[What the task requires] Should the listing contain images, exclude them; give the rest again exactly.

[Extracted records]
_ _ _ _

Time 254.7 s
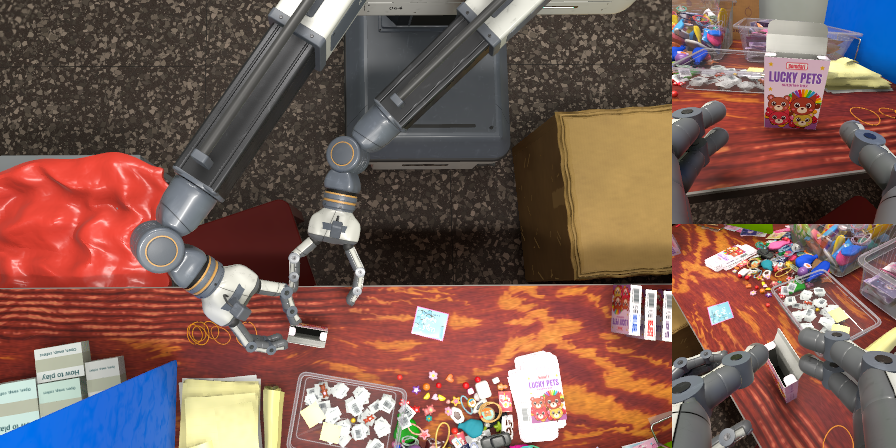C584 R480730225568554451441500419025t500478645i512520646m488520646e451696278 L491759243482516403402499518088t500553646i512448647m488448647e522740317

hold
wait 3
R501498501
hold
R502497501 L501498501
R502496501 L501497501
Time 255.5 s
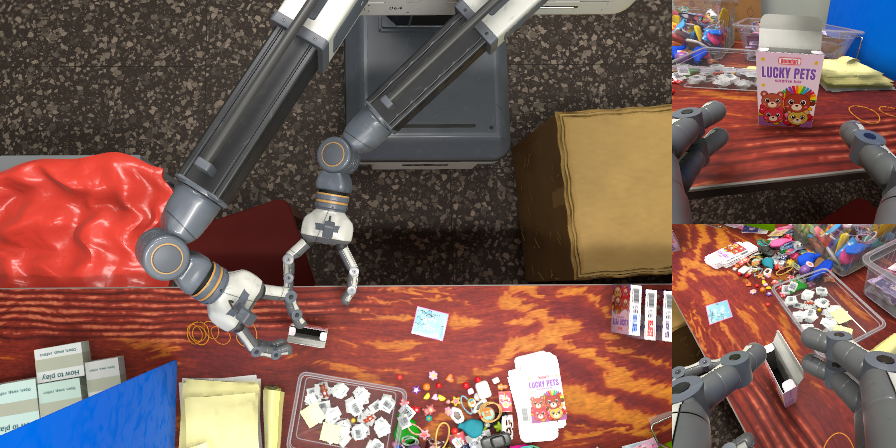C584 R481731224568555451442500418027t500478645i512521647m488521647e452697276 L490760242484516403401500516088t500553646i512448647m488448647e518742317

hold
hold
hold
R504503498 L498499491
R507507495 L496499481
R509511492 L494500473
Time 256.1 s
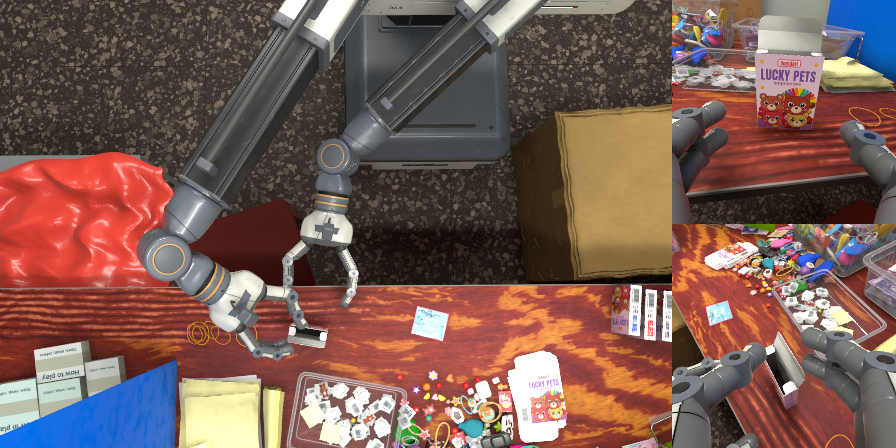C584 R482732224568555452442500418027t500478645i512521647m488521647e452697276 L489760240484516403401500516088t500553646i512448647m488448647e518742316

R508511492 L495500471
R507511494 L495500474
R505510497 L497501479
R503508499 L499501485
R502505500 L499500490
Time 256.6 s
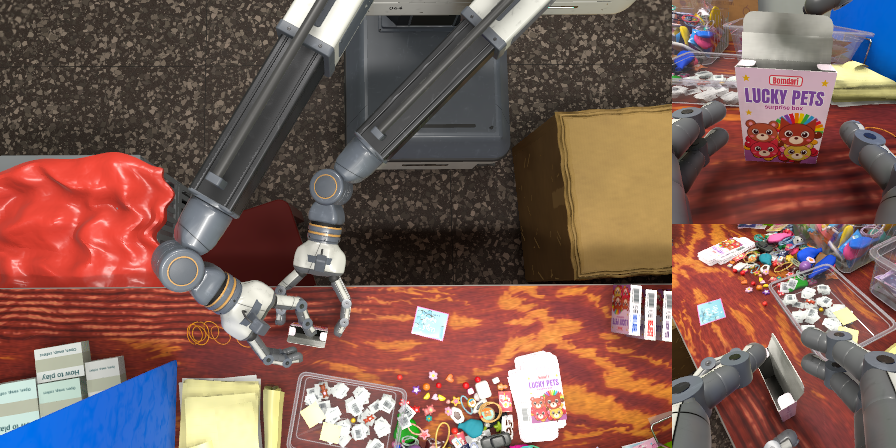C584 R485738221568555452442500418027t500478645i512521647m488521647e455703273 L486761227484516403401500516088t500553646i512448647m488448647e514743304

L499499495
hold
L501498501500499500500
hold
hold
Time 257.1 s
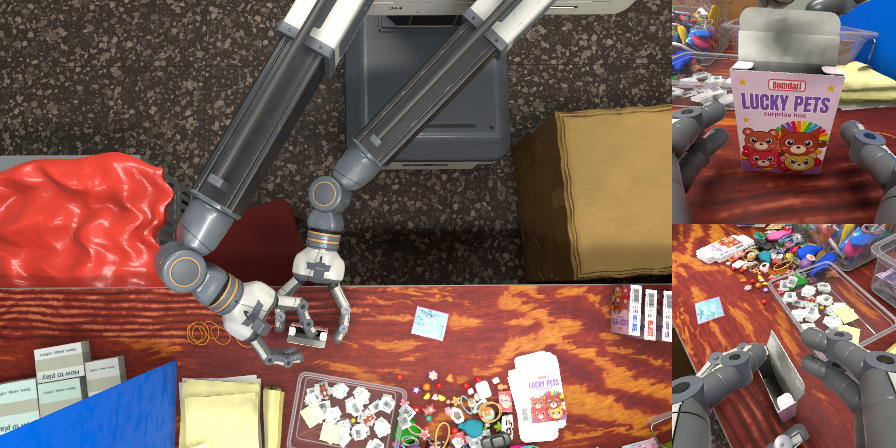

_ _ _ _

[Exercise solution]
Time 254.7 s
C584 R480730225568554451441500419025t500478645i512520646m488520646e451696278 L491759243482516403402499518088t500553646i512448647m488448647e522740317

hold
wait 3
R501498501
hold
R502497501 L501498501
R502496501 L501497501
Time 255.5 s
C584 R481731224568555451442500418027t500478645i512521647m488521647e452697276 L490760242484516403401500516088t500553646i512448647m488448647e518742317

hold
hold
hold
R504503498 L498499491
R507507495 L496499481
R509511492 L494500473
Time 256.1 s
C584 R482732224568555452442500418027t500478645i512521647m488521647e452697276 L489760240484516403401500516088t500553646i512448647m488448647e518742316

R508511492 L495500471
R507511494 L495500474
R505510497 L497501479
R503508499 L499501485
R502505500 L499500490
Time 256.6 s
C584 R485738221568555452442500418027t500478645i512521647m488521647e455703273 L486761227484516403401500516088t500553646i512448647m488448647e514743304

L499499495
hold
L501498501500499500500
hold
hold
Time 257.1 s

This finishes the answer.